There is no such rule. It's a convention that some publishers follow (to varying degrees) but others don't, as a matter of editorial policy.
For example, I believe that Teubner has traditionally capitalized the first word of each paragraph/section in its Latin texts, but otherwise doesn't capitalize the first word of a sentence unless that word is a proper noun.
By contrast, in all but one of the Oxford texts that I pulled off my shelves, the first word of every sentence is capitalized. (The exception was Ogilvie's 'Oxford red' of Tacitus's Agricola.) I looked only at prose works, though.

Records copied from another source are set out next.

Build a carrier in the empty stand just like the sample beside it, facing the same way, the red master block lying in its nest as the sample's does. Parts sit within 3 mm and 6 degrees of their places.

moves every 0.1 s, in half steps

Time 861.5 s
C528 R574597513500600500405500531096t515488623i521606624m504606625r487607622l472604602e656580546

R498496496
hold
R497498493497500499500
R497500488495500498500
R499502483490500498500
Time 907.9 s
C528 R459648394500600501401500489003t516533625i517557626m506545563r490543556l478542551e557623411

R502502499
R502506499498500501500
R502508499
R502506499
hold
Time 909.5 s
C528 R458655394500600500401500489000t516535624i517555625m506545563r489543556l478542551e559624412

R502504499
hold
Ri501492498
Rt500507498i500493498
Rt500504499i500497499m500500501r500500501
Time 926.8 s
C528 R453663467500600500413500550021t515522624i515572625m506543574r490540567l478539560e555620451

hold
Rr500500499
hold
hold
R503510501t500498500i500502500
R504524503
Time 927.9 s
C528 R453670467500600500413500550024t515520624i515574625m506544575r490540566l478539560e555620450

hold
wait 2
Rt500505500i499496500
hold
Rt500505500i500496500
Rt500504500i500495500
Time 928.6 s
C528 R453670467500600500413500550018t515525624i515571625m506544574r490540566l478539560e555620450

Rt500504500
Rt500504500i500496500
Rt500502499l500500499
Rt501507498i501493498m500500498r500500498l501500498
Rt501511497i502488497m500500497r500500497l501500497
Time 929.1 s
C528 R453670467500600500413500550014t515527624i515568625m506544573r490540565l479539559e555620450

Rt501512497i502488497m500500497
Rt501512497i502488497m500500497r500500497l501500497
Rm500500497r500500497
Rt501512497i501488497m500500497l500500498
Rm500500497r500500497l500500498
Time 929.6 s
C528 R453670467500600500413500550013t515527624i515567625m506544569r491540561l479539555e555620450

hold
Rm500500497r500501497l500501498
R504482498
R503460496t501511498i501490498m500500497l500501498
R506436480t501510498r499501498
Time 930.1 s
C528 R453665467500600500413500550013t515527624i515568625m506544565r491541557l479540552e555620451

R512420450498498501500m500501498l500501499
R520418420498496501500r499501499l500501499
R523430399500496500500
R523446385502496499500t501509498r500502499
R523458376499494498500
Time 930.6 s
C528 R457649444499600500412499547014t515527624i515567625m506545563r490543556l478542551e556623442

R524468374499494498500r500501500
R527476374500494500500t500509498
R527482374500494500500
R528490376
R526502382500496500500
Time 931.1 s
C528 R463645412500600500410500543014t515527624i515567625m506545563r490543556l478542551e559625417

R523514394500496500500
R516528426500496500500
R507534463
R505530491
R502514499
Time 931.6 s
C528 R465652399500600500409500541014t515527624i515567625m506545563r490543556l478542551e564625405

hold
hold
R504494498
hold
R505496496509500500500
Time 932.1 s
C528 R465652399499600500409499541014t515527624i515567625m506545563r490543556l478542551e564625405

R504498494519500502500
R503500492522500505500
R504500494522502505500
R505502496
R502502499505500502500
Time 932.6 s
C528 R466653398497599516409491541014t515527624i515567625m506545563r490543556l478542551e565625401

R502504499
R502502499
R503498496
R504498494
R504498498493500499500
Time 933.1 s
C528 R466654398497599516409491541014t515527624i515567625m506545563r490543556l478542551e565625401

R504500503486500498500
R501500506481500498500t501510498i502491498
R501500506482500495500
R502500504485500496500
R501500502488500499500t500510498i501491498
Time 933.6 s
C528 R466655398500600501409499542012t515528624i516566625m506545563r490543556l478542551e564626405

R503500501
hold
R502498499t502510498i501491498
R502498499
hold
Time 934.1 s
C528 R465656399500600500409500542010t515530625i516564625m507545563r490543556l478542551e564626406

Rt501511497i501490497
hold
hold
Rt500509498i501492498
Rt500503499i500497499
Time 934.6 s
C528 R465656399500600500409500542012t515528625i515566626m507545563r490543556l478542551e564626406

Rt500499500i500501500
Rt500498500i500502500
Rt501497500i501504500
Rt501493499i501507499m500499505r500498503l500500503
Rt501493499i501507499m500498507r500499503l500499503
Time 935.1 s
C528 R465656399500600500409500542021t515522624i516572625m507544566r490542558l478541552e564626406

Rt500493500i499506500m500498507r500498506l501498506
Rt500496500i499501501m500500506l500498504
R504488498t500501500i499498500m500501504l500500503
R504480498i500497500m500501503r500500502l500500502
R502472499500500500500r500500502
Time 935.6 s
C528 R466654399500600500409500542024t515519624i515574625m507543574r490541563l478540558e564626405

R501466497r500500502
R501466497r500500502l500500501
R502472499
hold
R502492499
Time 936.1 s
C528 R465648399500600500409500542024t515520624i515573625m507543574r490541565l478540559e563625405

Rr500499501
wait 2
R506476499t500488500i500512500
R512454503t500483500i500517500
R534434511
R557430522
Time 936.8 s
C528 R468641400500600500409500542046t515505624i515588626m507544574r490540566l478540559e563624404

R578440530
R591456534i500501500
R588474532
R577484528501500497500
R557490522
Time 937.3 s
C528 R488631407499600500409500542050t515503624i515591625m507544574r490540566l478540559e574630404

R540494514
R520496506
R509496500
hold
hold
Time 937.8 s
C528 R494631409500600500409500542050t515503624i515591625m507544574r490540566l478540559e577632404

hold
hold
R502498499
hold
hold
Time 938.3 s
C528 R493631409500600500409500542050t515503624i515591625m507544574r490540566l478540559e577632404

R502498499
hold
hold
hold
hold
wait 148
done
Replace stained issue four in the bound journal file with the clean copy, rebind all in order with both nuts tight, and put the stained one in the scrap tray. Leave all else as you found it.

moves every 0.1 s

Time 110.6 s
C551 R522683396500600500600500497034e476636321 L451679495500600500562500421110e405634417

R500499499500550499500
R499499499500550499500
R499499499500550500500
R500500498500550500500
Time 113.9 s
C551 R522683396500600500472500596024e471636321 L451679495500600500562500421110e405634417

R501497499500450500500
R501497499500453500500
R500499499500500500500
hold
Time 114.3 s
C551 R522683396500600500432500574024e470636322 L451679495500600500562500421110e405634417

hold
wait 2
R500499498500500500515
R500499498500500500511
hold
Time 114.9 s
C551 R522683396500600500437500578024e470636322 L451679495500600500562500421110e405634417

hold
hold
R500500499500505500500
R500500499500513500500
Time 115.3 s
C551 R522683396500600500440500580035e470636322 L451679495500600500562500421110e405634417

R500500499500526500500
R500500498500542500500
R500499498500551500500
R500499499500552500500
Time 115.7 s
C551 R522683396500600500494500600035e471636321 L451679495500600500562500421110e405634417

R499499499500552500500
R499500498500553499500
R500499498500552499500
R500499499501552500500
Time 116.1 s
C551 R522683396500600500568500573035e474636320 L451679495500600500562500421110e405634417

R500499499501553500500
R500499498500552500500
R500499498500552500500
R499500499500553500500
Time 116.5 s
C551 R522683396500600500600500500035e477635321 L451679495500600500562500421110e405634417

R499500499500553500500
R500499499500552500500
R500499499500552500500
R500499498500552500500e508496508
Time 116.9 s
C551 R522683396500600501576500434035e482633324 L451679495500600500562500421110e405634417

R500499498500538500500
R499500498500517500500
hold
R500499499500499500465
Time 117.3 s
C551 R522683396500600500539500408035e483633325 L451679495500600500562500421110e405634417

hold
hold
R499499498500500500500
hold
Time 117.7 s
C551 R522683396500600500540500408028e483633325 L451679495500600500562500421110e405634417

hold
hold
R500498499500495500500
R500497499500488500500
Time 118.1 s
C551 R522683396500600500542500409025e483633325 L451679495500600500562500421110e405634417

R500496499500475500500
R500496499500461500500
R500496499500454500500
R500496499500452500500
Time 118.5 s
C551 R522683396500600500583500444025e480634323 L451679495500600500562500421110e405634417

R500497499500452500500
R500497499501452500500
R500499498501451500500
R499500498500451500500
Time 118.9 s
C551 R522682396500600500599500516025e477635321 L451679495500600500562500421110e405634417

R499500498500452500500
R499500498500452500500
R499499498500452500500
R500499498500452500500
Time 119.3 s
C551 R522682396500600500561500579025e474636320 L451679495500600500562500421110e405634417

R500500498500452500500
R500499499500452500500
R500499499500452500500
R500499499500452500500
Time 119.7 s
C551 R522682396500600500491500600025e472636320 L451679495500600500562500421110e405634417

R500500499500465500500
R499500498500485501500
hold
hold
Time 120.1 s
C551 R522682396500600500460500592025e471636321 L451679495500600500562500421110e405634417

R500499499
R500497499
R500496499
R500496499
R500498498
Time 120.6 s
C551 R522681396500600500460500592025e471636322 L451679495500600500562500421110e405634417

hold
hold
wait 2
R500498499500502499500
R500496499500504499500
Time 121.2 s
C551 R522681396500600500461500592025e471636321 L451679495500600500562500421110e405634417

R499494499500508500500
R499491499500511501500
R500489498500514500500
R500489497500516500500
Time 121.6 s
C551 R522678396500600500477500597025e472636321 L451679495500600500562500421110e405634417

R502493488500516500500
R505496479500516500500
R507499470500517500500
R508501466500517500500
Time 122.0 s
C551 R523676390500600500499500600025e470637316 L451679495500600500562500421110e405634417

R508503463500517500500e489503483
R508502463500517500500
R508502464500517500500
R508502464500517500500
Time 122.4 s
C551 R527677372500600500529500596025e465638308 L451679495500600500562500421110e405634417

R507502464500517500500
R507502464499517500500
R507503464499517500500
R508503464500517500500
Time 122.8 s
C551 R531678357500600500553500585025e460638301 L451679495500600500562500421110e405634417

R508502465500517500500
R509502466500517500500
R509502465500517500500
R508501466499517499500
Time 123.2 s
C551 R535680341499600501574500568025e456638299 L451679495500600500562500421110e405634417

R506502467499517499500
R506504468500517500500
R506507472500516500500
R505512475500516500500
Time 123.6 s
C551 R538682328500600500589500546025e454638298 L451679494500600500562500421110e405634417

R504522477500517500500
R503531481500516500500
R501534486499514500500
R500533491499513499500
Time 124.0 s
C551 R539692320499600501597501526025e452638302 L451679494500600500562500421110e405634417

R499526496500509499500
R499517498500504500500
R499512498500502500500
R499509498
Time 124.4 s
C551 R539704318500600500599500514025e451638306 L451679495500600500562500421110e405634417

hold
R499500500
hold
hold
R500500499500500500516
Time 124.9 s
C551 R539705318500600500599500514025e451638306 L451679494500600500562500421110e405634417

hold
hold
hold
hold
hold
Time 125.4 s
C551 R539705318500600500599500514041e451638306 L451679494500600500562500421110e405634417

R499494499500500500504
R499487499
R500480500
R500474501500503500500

Cambridge seem to leave the matter up to the individual editor. Some of the Cambridge texts on my shelves capitalize the first word of every sentence, others capitalize only the first word of every paragraph/section, and others don't capitalize the first word of any sentence (unless the word is a proper noun).
For what it's worth, I'll note that typographer, book designer, and poet Robert Bringhurst, in The elements of typographic style – a work that has sometimes (and not without reason) been criticized for being overly dogmatic and even impractical - says the following in his discussion of spaces between sentence (p 29–30 in the 4.0 version of the book):
As a general rule, no more than a single space is required after a period, a colon or any other mark of punctuation. Larger spaces (e.g., en spaces) are themselves punctuation.
The rule is sometimes altered, however, when setting classical Latin and Greek, romanized Sanskrit, phonetics or other kinds of texts in which sentences begin with lowercase letters. In the absence of a capital, a full en space (M/2) between sentences may be welcome.
So Bringhurst, speaking as a typographer, seems to take it for granted that the sentences in a Latin text will begin with lowercase letters. Nevertheless, given that most editions of Latin prose (Oxford, Teubner, Cambridge, Loeb, and others) are printed with justified text blocks, where the spacing between words and sentences is highly flexible to achieve the justification, his point about extra spacing doesn't really apply.